When  a child dies, you remember that as you got near time to deliver, that you were an equal mix of worry and certainty that all would be well. And that, even though there were many days when you felt like a beached whale, and that no clothes fit except for your husband’s old 42 inch waist pants with suspenders to hold them up and XXL T-shirts, you worried and wondered if you were truly ready to meet this belly person face to face.

Labor began. And it was such a rush! You began writing in your journal at midnight when your water broke and the earthy scent of sweet amniotic fluid surged from you unlike any scent you’d yet been privileged to sense on this wide wonderful world. You woke your beloved when contractions were three minutes apart. You had him call the midwife and two friends who wanted to be there. Every one seemed to arrive at once and at transition - the last few centimeters of opening that allow for the child’s head to emerge. You remember wanting your night gown OFF, no, ON, socks OFF, no, ON and all off again, and nothing was right and you remember telling your beloved to warn your friends that this was transition, the hardest part, and that after this it would be easier.
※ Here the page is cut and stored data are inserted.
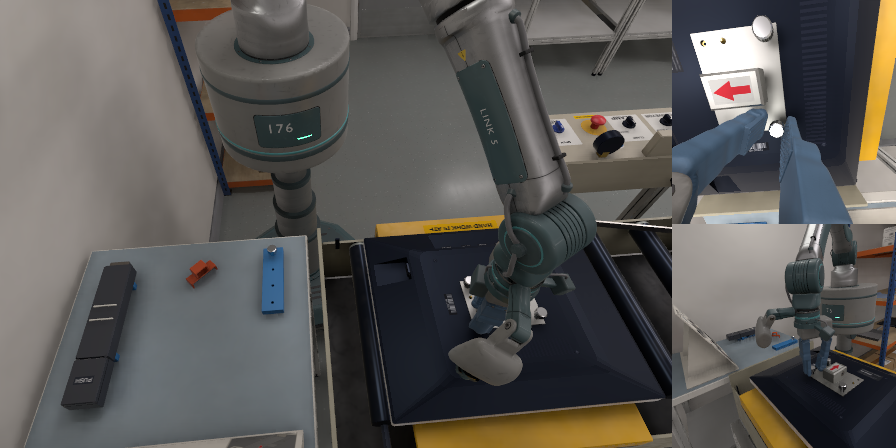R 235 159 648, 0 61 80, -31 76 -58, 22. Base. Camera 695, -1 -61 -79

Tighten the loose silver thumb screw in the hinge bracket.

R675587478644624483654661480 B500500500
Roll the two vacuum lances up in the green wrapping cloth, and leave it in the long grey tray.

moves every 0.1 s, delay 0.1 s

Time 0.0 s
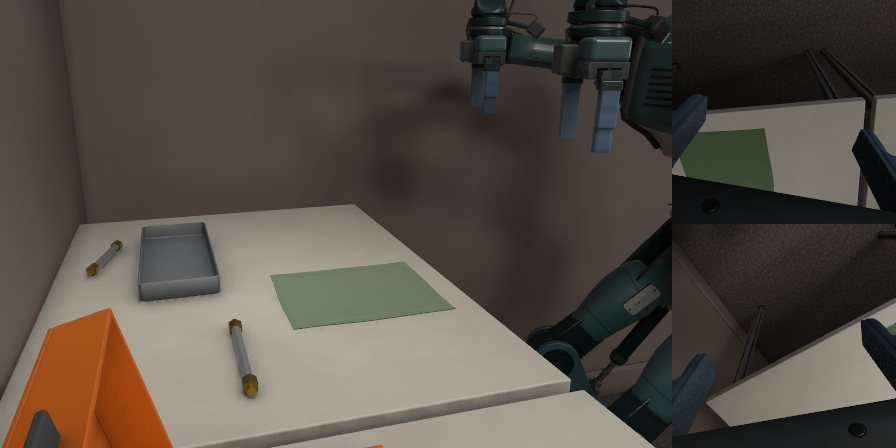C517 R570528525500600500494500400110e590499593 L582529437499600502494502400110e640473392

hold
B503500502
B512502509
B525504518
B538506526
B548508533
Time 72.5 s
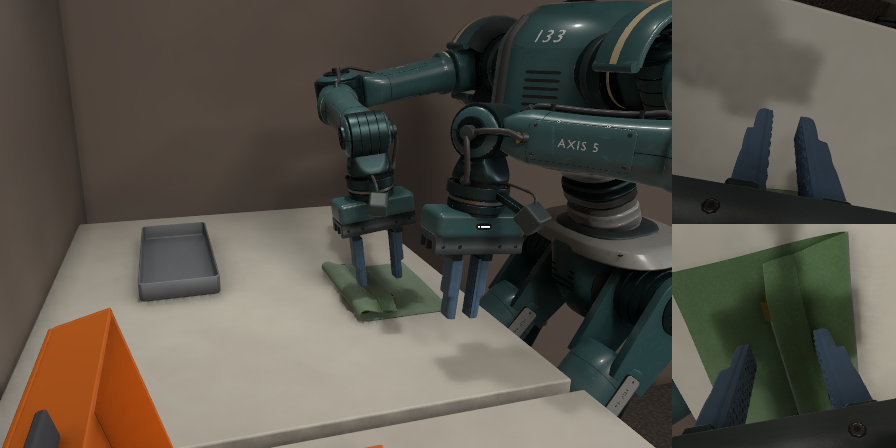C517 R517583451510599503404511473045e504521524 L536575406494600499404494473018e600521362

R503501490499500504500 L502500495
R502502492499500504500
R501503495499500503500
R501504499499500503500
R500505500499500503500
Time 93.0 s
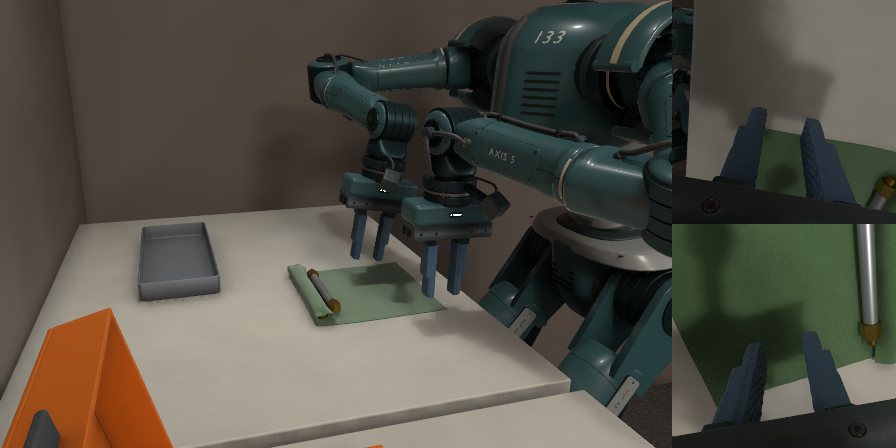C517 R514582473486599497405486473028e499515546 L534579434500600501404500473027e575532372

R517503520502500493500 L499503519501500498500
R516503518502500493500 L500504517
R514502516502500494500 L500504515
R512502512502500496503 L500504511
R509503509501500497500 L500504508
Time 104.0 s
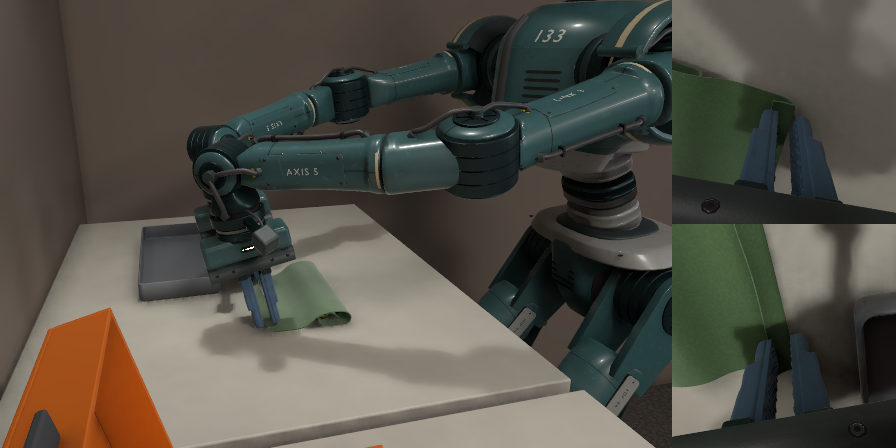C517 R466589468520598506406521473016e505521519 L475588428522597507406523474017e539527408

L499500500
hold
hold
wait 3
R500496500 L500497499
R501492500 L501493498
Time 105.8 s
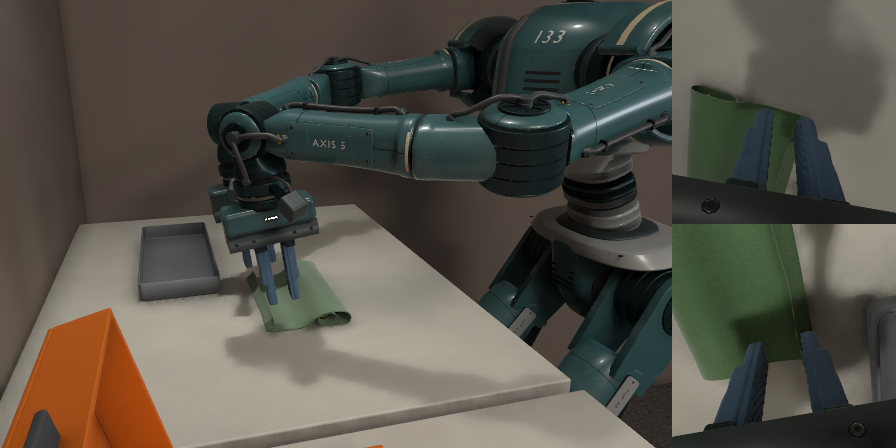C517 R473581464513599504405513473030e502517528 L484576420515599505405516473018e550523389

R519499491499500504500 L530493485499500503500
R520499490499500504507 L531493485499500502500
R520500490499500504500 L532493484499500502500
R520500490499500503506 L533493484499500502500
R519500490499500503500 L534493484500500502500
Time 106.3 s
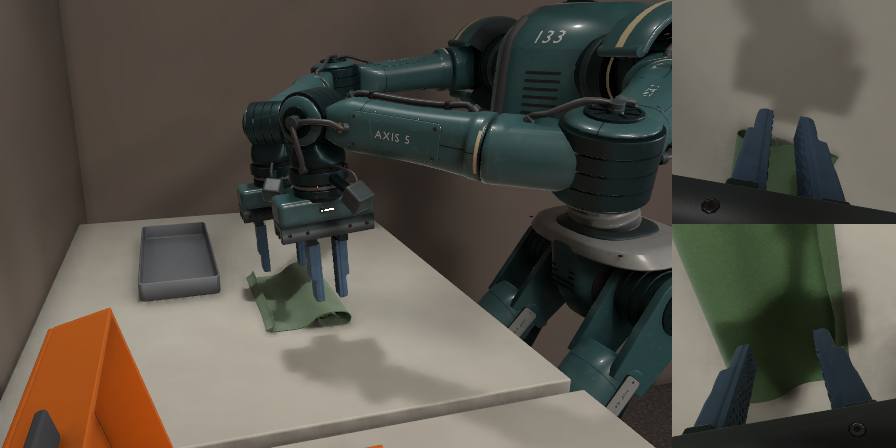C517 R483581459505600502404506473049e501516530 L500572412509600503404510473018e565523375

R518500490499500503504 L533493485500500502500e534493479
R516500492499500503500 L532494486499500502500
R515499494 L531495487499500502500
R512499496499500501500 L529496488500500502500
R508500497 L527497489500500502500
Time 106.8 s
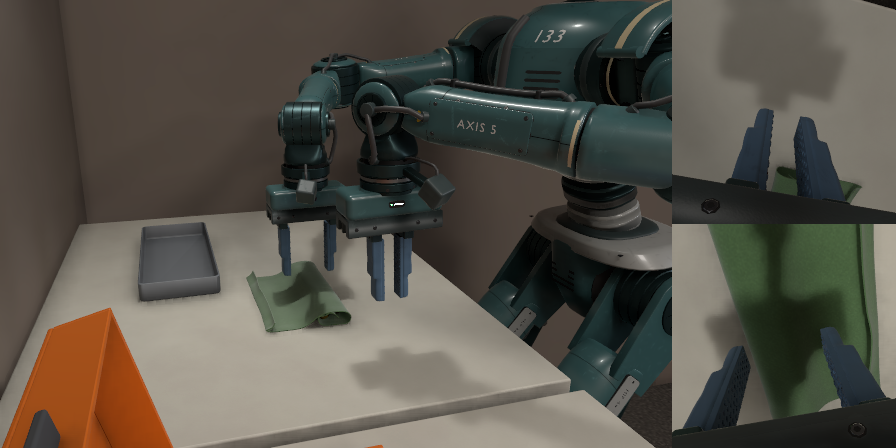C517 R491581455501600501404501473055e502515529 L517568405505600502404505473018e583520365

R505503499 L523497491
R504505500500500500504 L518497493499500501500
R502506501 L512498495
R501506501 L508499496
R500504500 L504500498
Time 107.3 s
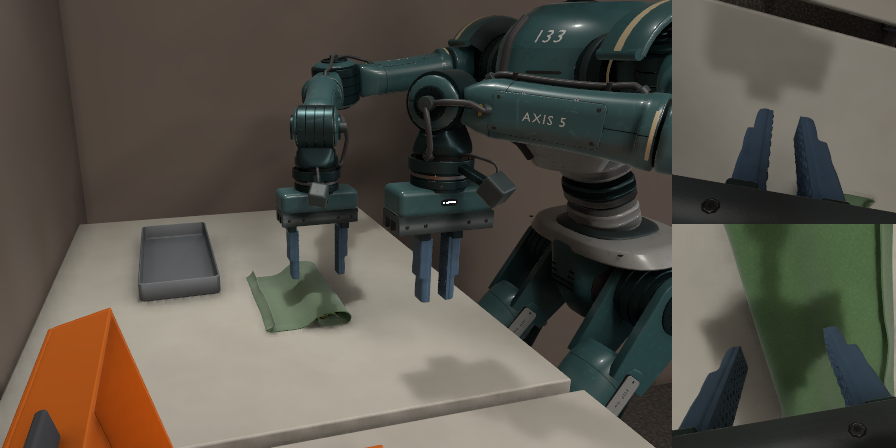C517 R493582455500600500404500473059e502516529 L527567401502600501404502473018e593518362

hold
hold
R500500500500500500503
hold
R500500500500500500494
And it was. The pushing stage was orgasmic. The baby’s head pressing through you like one continuous giant orgasm. Who knew giving birth could be ecstatic? And the midwife held the mirror and let you feel the dark curls on your baby’s head about to emerge. And you remember tears of joy at the imminence of the dream fulfilled - of meeting face to face this magical person who had peeped over the edge of baby heaven and graciously determined that YOUR womb was the one s/he chose to grow in. You could hardly wait. But you had to pant blow the last few contractions so as not to push too fast and cause harm to yourself from too swift an exit of that dear head. Too fast can tear tender tissues. So you panted, despite the URGE to PUSH with all your might. 

And the baby slipped out of your dark and quiet, head first into the light of an eight o’clock morning and the birds were singing outside the window and the dog was under the table the midwife set up for the birth and your beloved was holding you and the baby at the same time as she - yes SHE was put to breast and all of you were beaming in the light of new life so fresh from the other side and the miracle bonded all of you in that moment such that when a child dies, you cannot fathom the possibility or breach the divide between life and death. Nothing about the death of a child is ok. NOTHING prepares you for this anti-flow-of-how-life-should-be event. Nothing.

When baby Andrew died, the thoughts of my own births welled up and the empathy I felt for Andrew’s mother and father was extreme. I understood something of what they lost. I sobbed. I raged at the unfairness of death’s whim to take this child, any child. I understood when their marriage also died. I understood that the death of a child is the hardest of all deaths to make sense of, to come to terms with, and to go on living past that watershed moment. Period. 

Andrew became my teacher that one and only day I met him. I went home and appreciated afresh my own living daughters.  I thank his spirit often for the graciousness to teach me more about the Great Mystery whose capriciousness we can love, hate, be baffled and befuddled by, and perhaps ultimately accept as What Is.